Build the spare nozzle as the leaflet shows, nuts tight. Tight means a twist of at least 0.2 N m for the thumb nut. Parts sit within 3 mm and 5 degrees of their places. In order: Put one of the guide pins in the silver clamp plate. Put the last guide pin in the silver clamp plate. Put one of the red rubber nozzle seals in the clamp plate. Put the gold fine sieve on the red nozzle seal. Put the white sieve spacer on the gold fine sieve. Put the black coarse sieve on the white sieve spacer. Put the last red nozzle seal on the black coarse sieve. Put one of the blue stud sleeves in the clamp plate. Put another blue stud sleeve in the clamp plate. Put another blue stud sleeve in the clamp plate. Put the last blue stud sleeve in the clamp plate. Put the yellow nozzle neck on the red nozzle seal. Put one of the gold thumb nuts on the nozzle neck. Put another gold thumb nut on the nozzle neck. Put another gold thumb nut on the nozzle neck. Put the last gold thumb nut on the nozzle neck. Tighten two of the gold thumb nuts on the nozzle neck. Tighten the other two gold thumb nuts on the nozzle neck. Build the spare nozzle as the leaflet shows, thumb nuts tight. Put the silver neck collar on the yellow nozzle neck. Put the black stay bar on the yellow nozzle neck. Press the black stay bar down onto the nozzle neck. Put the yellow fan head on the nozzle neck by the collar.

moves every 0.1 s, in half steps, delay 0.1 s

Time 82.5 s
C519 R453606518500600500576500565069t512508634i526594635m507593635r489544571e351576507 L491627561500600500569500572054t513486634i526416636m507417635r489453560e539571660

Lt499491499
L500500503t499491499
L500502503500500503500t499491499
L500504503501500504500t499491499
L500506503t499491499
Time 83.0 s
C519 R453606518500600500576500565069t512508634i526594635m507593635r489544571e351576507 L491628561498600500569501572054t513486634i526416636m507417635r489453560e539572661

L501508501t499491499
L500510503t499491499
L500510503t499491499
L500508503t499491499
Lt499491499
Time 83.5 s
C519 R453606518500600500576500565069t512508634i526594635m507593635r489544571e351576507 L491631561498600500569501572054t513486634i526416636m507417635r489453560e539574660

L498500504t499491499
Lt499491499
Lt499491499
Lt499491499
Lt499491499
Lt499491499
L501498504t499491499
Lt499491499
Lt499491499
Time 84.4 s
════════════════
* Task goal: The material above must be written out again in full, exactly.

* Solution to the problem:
Build the spare nozzle as the leaflet shows, nuts tight. Tight means a twist of at least 0.2 N m for the thumb nut. Parts sit within 3 mm and 5 degrees of their places. In order: Put one of the guide pins in the silver clamp plate. Put the last guide pin in the silver clamp plate. Put one of the red rubber nozzle seals in the clamp plate. Put the gold fine sieve on the red nozzle seal. Put the white sieve spacer on the gold fine sieve. Put the black coarse sieve on the white sieve spacer. Put the last red nozzle seal on the black coarse sieve. Put one of the blue stud sleeves in the clamp plate. Put another blue stud sleeve in the clamp plate. Put another blue stud sleeve in the clamp plate. Put the last blue stud sleeve in the clamp plate. Put the yellow nozzle neck on the red nozzle seal. Put one of the gold thumb nuts on the nozzle neck. Put another gold thumb nut on the nozzle neck. Put another gold thumb nut on the nozzle neck. Put the last gold thumb nut on the nozzle neck. Tighten two of the gold thumb nuts on the nozzle neck. Tighten the other two gold thumb nuts on the nozzle neck. Build the spare nozzle as the leaflet shows, thumb nuts tight. Put the silver neck collar on the yellow nozzle neck. Put the black stay bar on the yellow nozzle neck. Press the black stay bar down onto the nozzle neck. Put the yellow fan head on the nozzle neck by the collar.

moves every 0.1 s, in half steps, delay 0.1 s

Time 82.5 s
C519 R453606518500600500576500565069t512508634i526594635m507593635r489544571e351576507 L491627561500600500569500572054t513486634i526416636m507417635r489453560e539571660

Lt499491499
L500500503t499491499
L500502503500500503500t499491499
L500504503501500504500t499491499
L500506503t499491499
Time 83.0 s
C519 R453606518500600500576500565069t512508634i526594635m507593635r489544571e351576507 L491628561498600500569501572054t513486634i526416636m507417635r489453560e539572661

L501508501t499491499
L500510503t499491499
L500510503t499491499
L500508503t499491499
Lt499491499
Time 83.5 s
C519 R453606518500600500576500565069t512508634i526594635m507593635r489544571e351576507 L491631561498600500569501572054t513486634i526416636m507417635r489453560e539574660

L498500504t499491499
Lt499491499
Lt499491499
Lt499491499
Lt499491499
Lt499491499
L501498504t499491499
Lt499491499
Lt499491499
Time 84.4 s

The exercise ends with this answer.